WQEZ
- Fort Campbell, Kentucky; United States;
- Broadcast area: Clarksville, Tennessee–Hopkinsville, Kentucky
- Frequency: 1370 kHz
- Branding: La Pantera 99.9

Programming
- Format: Spanish CHR & Regional Mexican

Ownership
- Owner: Saga Communications; (Saga Communications of Tuckessee, LLC);
- Sister stations: WCVQ; WKFN; WNZE; WRND; WVVR; WZZP;

History
- First air date: 1963 (as WABD)
- Former call signs: WABD (1963–2001); WJMR (2001–2003); WKFN (2003–2005); WJQI (2005–2009); WEGI (2009–2013); WRND (2013–2018);
- Call sign meaning: "EZ" (former branding)

Technical information
- Licensing authority: FCC
- Facility ID: 61260
- Class: D
- Power: 1,000 watts (day); 53 watts (night);
- Transmitter coordinates: 36°38′28″N 87°26′1″W﻿ / ﻿36.64111°N 87.43361°W
- Translator: 99.9 W260DH (Fort Campbell)

Links
- Public license information: Public file; LMS;
- Webcast: Listen Live
- Website: lapantera999.com

= WQEZ =

Radio station in Fort Campbell, Kentucky

WQEZ (1370 AM) is a radio station broadcasting a Spanish CHR format. Licensed to Fort Campbell, Kentucky, United States, the station serves the Clarksville–Hopkinsville area. The station is owned by Saga Communications through licensee Saga Communications of Tuckessee, LLC, and operates as part of its Five Star Media Group. Its tower and transmitter located on Stateline Road in Oak Grove, Kentucky immediately outside the main gates of the Fort Campbell, Kentucky military installation.

==History==

Former logo used until July 19, 2025

The station went on the air as WABD in 1963 broadcasting a top-40 station appealing to soldiers and their families at the Fort Campbell Military Reservation. Leo Wilson of Hopkinsville helped build the station and Gary L. Latham was president and general manager. In addition to Latham, Shelby McCallum and then-Kentucky Governor Ned Breathitt were partners in the station, whose call letters stood for "Airborne Division", in honor of the 101st Airborne Division at the military base. The station launched WABD-FM (now WCVQ) in 1968. In the late 1970s, album rock moved to WABD-FM and the AM became oldies.

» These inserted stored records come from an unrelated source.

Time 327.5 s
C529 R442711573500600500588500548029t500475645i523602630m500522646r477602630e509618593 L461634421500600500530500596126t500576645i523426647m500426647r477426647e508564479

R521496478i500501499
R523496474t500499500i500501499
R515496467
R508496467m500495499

In 1986, the stations were sold to Southern Broadcasting of Clarksville, Tennessee, with Tom Cassetty, president and general manager. WABD-FM changed call letters to WCVQ-FM; that station became gold-based adult contemporary sound, while WABD took the urban format.

Southern sold the stations to Saga Communications, Inc., the current owner and operator.

Today the station's studios and offices are located in Clarksville, Tennessee co-located with WVVR, WCVQ, WKFN, WZZP-FM, and WRND-FM, a cluster of stations known as the 5 Star Radio Group owned by Saga Communications.

The station changed its format to all country gospel music on January 1, 2008.

On April 15, 2009, Saga dropped the all country gospel music format to simulcast WEGI-FM "Eagle 94.3 Classic Hits" and changed the call letters to WEGI.

On December 26, 2013, WEGI (along with WEGI-FM) shifted their format to variety hits, branded as "Rewind 94.3". The stations changed their call signs to WRND and WRND-FM, respectively, on December 27, 2013.

On April 11, 2018, WRND split from its simulcast with WRND-FM and changed their format to soft adult contemporary, branded as "EZ 99.9" under new WQEZ calls. The 99.9 frequency in the branding is for FM translator W260DH 99.9 FM Fort Campbell.

On July 19, 2025, WQEZ dropped its soft adult contemporary format and flipped to a Spanish CHR format, branded as "La Pantera 99.9".